The graphs below only show fires recorded by the EMA during the ‘statutory fire season’ from 31 July to 31 October but excludes fires that take place in July or November.

Source EMA annual reports

Source EMA annual reports

Source EMA annual report

Photo www.herald.co.zw: a wildfire scene at night

 

References

Zimbabwe Environmental Management Agency Annual Reports (www.ema.co.zw) are a particularly useful information source. [Resources/downloads/Fire reports]

John Cassim. 17 August 2021. Wildfires destroying plantations in Zimbabwe. https://www.aa.com.tr/en/asia-pacific/wildfires-destroying-plantations-i...
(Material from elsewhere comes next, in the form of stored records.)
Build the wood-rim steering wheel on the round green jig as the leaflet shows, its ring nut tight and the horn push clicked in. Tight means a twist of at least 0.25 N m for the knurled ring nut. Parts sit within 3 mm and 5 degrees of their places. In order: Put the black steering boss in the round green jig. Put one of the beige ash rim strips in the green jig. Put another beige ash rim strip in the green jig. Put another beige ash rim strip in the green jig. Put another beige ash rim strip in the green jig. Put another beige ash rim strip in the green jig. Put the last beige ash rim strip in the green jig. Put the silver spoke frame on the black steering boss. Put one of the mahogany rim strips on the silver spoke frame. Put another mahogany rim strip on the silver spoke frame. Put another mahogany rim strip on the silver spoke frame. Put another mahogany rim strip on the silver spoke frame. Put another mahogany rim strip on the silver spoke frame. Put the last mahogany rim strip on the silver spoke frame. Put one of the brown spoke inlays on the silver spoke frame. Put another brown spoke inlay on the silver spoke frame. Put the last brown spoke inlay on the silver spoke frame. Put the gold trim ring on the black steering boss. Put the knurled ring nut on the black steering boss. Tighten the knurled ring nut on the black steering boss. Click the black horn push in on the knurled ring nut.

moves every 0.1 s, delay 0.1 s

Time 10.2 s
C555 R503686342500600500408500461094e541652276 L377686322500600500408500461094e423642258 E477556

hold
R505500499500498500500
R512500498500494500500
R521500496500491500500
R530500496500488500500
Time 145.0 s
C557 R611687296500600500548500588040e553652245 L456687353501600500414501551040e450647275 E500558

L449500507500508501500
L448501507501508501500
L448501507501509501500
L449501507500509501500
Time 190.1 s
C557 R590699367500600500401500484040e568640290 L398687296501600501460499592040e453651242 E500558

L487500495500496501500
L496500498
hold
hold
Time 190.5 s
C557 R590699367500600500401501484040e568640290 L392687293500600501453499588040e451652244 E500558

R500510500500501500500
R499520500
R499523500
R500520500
Luckson Chinamatira, Spikelele Mtetwa & George Nyamadzawo. Causes of wildland fires, associated socio-economic impacts and challenges with policing, in Chakari resettlement area, Kadoma, Zimbabwe. Fire Science Reviews volume 5, Article number: 1 (2016)

Vimbai Chinembiri. 23 March 2022. Did Hot Tempers Ignite a Rise in Wildfires? Global Press Journal. https://globalpressjournal.com/africa/zimbabwe/hot-tempers-fueling-wildf...
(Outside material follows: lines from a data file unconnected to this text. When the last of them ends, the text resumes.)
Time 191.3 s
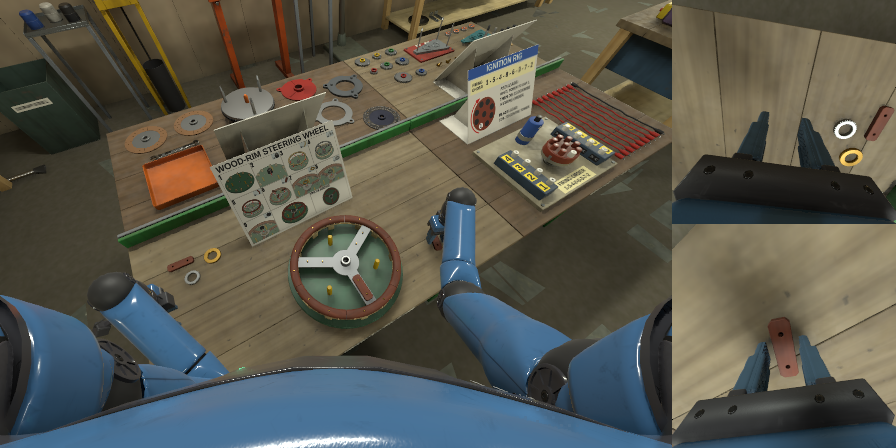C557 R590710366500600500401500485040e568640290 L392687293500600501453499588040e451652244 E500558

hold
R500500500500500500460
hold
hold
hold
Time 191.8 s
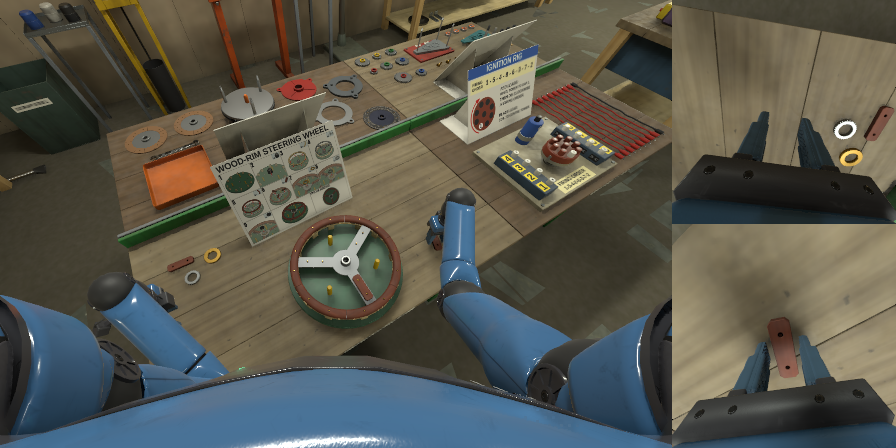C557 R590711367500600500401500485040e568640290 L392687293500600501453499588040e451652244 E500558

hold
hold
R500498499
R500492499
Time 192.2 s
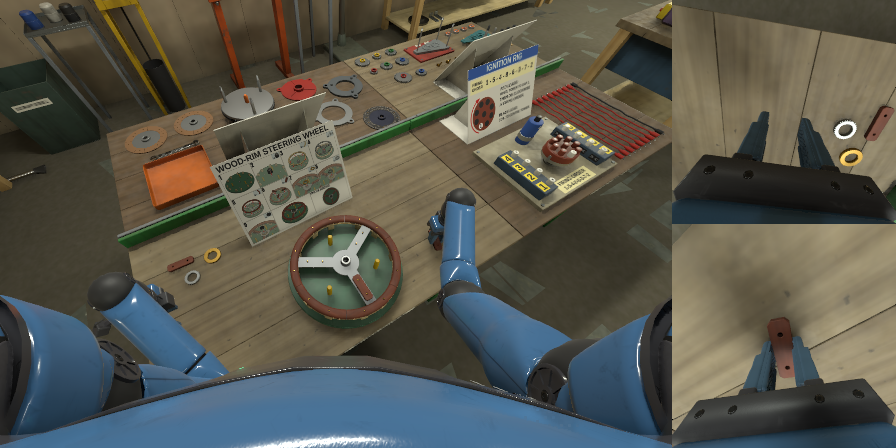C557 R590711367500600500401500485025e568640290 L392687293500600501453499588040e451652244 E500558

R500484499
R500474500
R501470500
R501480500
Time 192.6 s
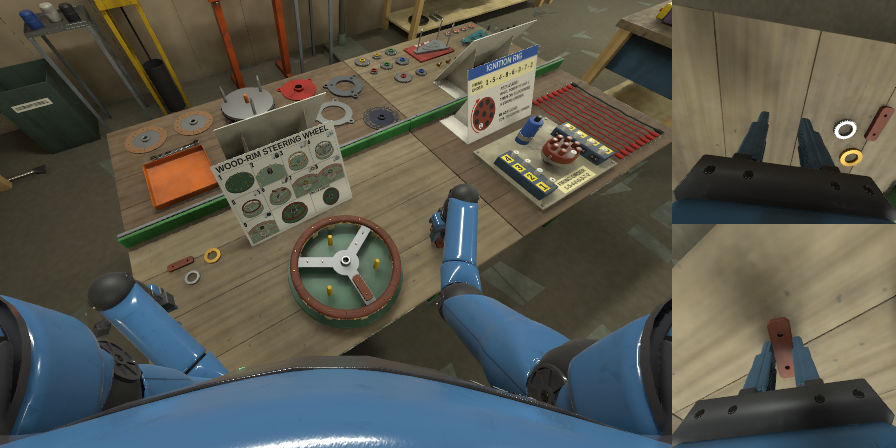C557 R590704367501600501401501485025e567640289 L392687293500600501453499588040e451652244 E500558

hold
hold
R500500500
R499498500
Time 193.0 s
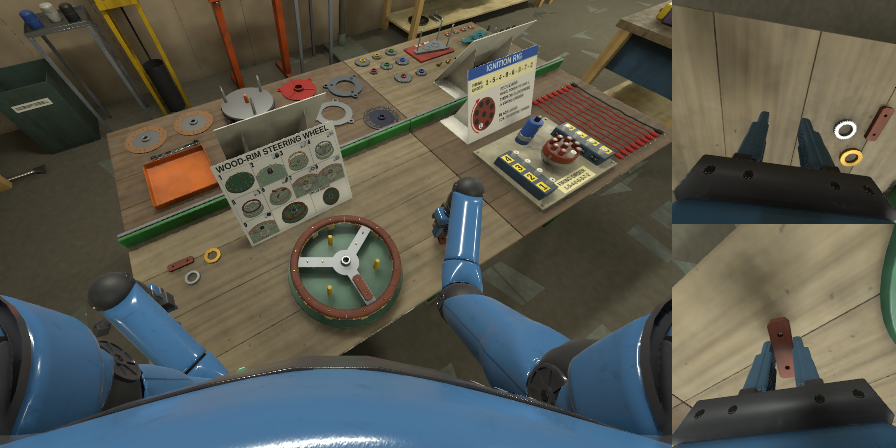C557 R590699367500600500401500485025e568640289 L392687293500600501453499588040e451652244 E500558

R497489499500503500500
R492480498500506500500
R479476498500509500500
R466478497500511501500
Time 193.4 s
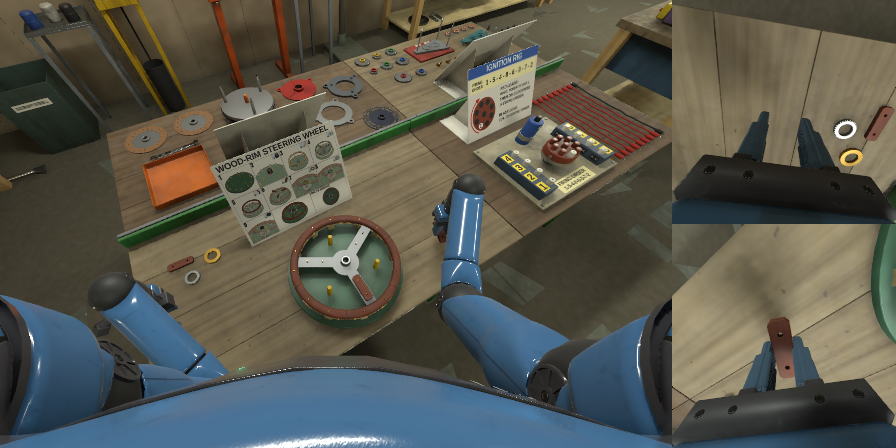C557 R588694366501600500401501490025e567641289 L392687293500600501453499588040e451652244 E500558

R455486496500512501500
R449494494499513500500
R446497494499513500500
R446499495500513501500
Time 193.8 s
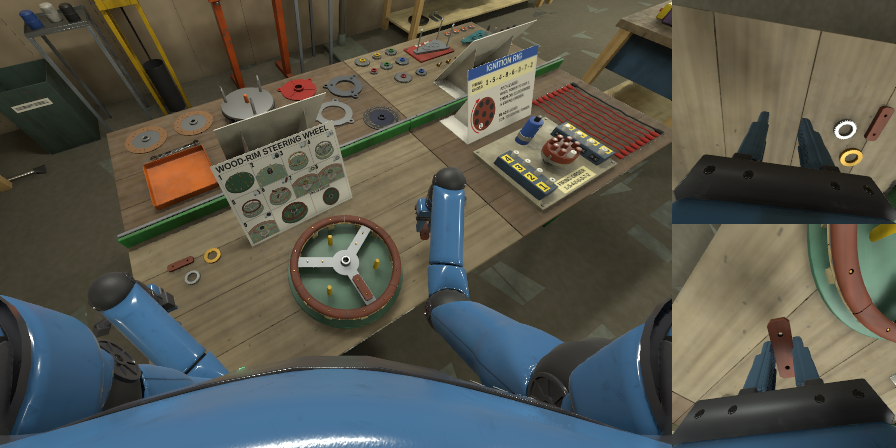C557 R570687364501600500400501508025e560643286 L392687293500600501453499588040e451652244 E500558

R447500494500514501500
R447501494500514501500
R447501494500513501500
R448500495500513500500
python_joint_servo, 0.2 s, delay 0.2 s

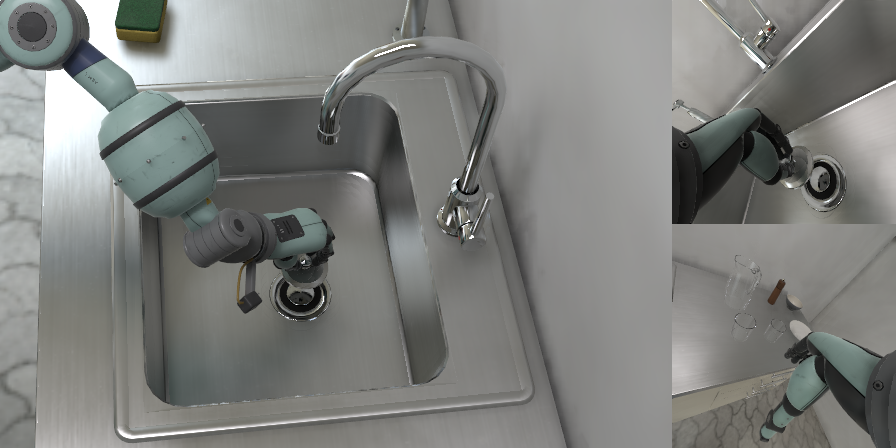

Leopold Munhende. 6 September 2021. Deadly Wild Fires Engulf Zimbabwe. https://www.newzimbabwe.com/deadly-wild-fires-engulf-zimbabwe/

 

Notes


[i] The statutory period for the fire season for some strange reason runs from 31 July to 31 October. This is the period used by the Environmental Management Agency and undoubtably undercounts the impact of wild fires in the country

[ii] Chakari is a former small mining town (Turkois and Dalny Mines) west of Chegutu and north of Kadoma

[iv] The controversial Fast Track Land Reform Program erupted in violence and, a generation later, conflicts persist regarding plot boundaries, property rights, agricultural production and land management, as well as the government’s responsibility for the consequences.